Using NEC3 for the MoD's Estate

The Challenge

Helping the MoD's Defence Infrastructure Organisation (DIO) choose and develop NEC3 contracts for their £3.5bn pa spend Next Generation Estates Contracts.

The Defence Infrastructure Organisation (DIO) spends circa £3.5bn per annum on maintaining and improving the Defence Estate. They realised that the way in which they procured these services could potentially be improved by adopting the NEC3 Term Services Contracts (TSC) for facilities management contracts including minor improvement projects and the NEC3 Engineering and Construction Contract (ECC) for their capital works. However, they were not even sure if the NEC3 family was suitable for their requirements and, if it was, realised that they lacked the internal expertise to develop NEC3 contract documents without external help.

The Solution

Jon was brought in with his deliverables broken down into three assignments :

  1. Provide two days bespoke training on both the ECC and TSC to inform DIO’s decision in principle on whether to adopt the NEC3 family of contracts or not. They decided to.
  2. Lead two separate workshops for the Capital Works Frameworks and facilities management streams, acting as a knowledgeable facilitator, to help develop the implementation strategy and identify actions needed to move from it being a good idea to an effective implementation program.
  3. Provide consultancy support to the two project teams. This involved :
  • Drafting the more management orientated additional conditions of contract
  • Reviewing the more legalistic additional conditions of contract
  • Providing guidance and acting as a sounding board as the supporting contract documents and selection process were developed.

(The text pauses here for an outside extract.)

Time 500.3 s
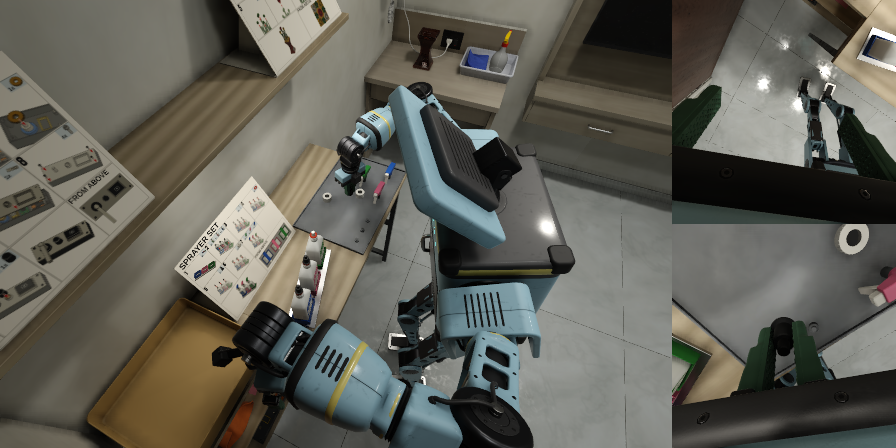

In addition, a later requirement came out for basic eLearning on NEC3. This led to the development of the ‘NEC3 in an hour’ eLearning from BuiltIntelligence bought via Crown Commercial Services.

The Result

The first two assignments were successfully completed. While the third assignment was completed, to some extent it got bogged down in internal politics with the MoD’s internal lawyers wanting to reverting to type i.e. producing a contract which put all risk on the contractors using legalistic clauses: an approach which had not worked in the past under their GC Works or DEFCON contracts and which was the catalyst for them to consider the NEC in the first place! As a result, the final contracts were not all that Jon and other MoD stakeholders had aspired to.